Trying it out on site
With the help of PICISOC, ISIF Asia and Internet NZ, we went out to four islands in the Pacific: Rarotonga (Cook Islands), Niue, Funafuti (Tuvalu), and eventually to Aitutaki (Cook Islands) to deploy network coding gear (mainly consisting of an encoder/decoder machine, and in Aitutaki and Rarotonga also of a small network with two Intel NUCs each). Our respective local partners were Telecom Cook Islands (now Bluesky), Internet Niue and Tuvalu Telecom.
Off-island, we have an encoder/decoder at the University of Auckland and also at the San Diego Supercomputer Centre (SDSC).
Péter Vingelmann from Steinwurf chipped in and not only provided us with exactly the software we needed, but also accompanied us via Skype during the deployments. He works remotely from Hungary, which for him meant absolutely ungodly hours! The software we now use encodes any IP packet arriving at the encoder destined for a host on the other side of the link. More specifically, it takes a number of incoming IP packets and replaces them with a larger number of coded UDP packets, which are then sent to the decoder on the other side of the link, which recovers the original IP packets. So we really code everything: ICMP, UDP, TCP – but it is the TCP where coding really makes a difference.
One of the first insights was that no site is quite like the other: Rarotonga and Aitutaki are both supplied by O3b medium earth orbit satellites. In 2015, neither island quite managed to utilise all of its respective satellite bandwidth. In 2015, Aitutaki had just recently upgraded to O3b and “inofficially” had more bandwidth available than we assumed – thanks probably due to O3b quietly throwing spare bandwidth at the link. Its local access network was awaiting a variety of upgrades, so there simply wasn’t enough local demand on the link. Being on a Telecom Wifi hotspot, I had one of the best Internet connections I’ve ever had in the Pacific. Lucky Aitutaki! Network coding offered no gain here – the problem it solves simply didn’t exist here.
In the case of Rarotonga, which we had visited earlier, it had been an altogether different story: The link there had more bandwidth, but the demand was also much higher, causing severe TCP queue oscillation at peak times (see my APNIC technical blog on queue oscillation or watch me talk about queue oscillation on the APNIC YouTube feed with some cool graphics from APNIC thrown in). How could we tell? Quite simple: Packet loss increases during peak hours, but link utilisation stays capped well below capacity. That happens when the input queue to the satellite link overflows some of the time but clears at others. Here, the network coding gave us significant gains, especially after Péter made the overhead adaptive. With coding, peak time downloads were typically at least twice as fast – and sometimes much more than that.

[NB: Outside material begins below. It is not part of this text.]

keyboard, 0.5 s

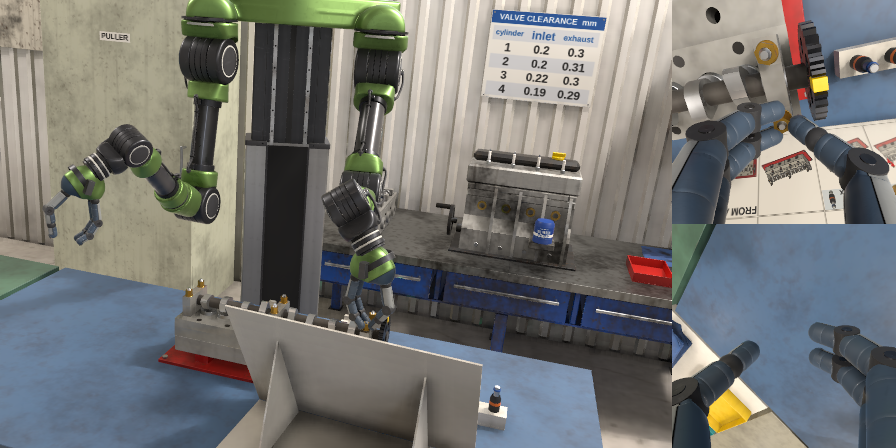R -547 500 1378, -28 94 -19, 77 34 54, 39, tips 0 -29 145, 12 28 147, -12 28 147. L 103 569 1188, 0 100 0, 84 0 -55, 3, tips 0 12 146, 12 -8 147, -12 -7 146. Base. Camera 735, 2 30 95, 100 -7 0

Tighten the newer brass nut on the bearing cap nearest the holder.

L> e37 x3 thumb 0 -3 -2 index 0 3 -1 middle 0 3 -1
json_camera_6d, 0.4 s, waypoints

In Niue, which was on 8 Mbps inbound geostationary capacity at the time, packet loss was significant, but link utilisation was high, meaning that short TCP flows kept the input queue to the satellite link well filled. In scenarios such as these, coding TCP can give individual connections a leg up over conventional TCP. This was the case in Niue as well. However, as practically all of the traffic represents goodput, this comes at the expense of conventional TCP connections, and so becomes a question of protocol fairness. Internet Niue subsequently doubled its inbound capacity, and now looks more like Aitutaki when left alone, but recent experiments suggest that it doesn’t take a lot of extra traffic to trigger TCP queue oscillation.
In Tuvalu, we saw once again a combination of low link utilisation and high packet loss, and again coding allowed us to obtain higher data rates. In fact, in some cases, conventional TCP fared so badly that only coded TCP allowed us to complete the test downloads.
Clearly, TCP queue oscillation plays a significant role in underperforming links. This came somewhat as a surprise given that TCP queue oscillation as a phenomenon has been known since people first sent TCP traffic over satellite links. Moreover, it had been considered solved. Clearly, TCP stacks had evolved to cope with this, right?
Well, yes and no. The answer really lies in the history of satellite Internet. Firstly, early satellite connections in the 1980s and early 90s were dedicated point-to-point connections, which generally carried few parallel TCP sessions for very few hosts. In Rarotonga, we see queue oscillation only at times when there are over 2000 parallel inbound TCP flows.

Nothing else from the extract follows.